Breast implants and cancer
Breast implant procedures also have their ups and downs. Although there is an incredible number of patients that are interested to undergo such procedures, there are also plenty of alarms and concerns when it comes to the safety of the patients. The number one concern is the possibility of having a breast cancer.
Just recently the Food and Drug Administration (FDA) has found a possible link between breast implants and the development of anaplastic large cell lymphoma (ALCL). This cancer of the immune system is very rare. According to the research, women with breast implants have increased risk of developing this type of cancer.

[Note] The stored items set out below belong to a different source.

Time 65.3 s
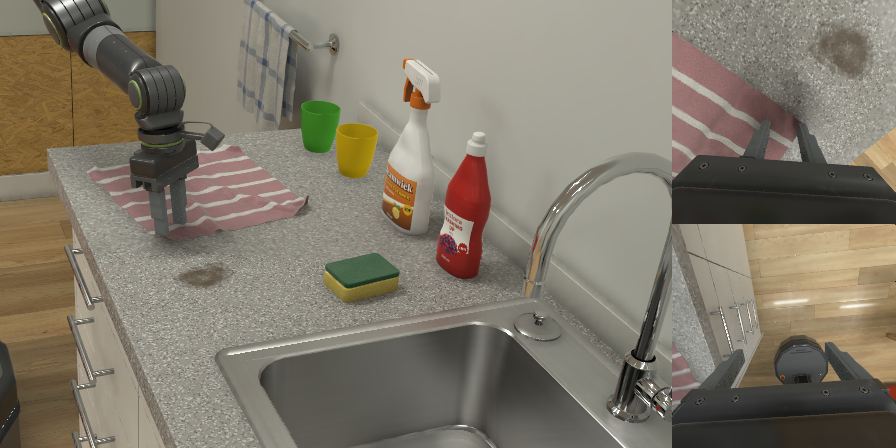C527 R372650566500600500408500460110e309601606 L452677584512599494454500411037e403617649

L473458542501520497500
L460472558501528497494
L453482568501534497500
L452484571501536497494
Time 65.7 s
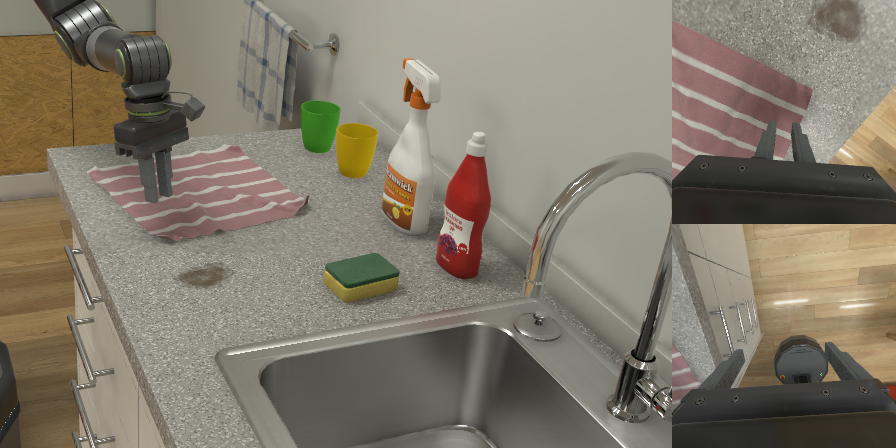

ALCL is a cancer of the lymphatic system. It can develop in various parts of the body. The most common parts are the lymph nodes, in the skin or in the organs throughout the body. It has a very low possibility to develop in the breast. According to the National Cancer Institute, 1 out of 500 women a year in the United States is diagnosed with ALCL.
Cases of ALCL that is developed in the breasts show a ratio of only 3 out of 100 million women a year in the United States. If you have breast implant, it doesn’t mean that you need to freak out and decide your implants to be removed. You just have to keep in mind to follow up with your surgeon in the event you notice unusual symptoms after the surgery.
Though the possibility is very remote, it is always better to know about the non-specific symptoms such as capsular contracture, breast enlargement, tenderness and redness.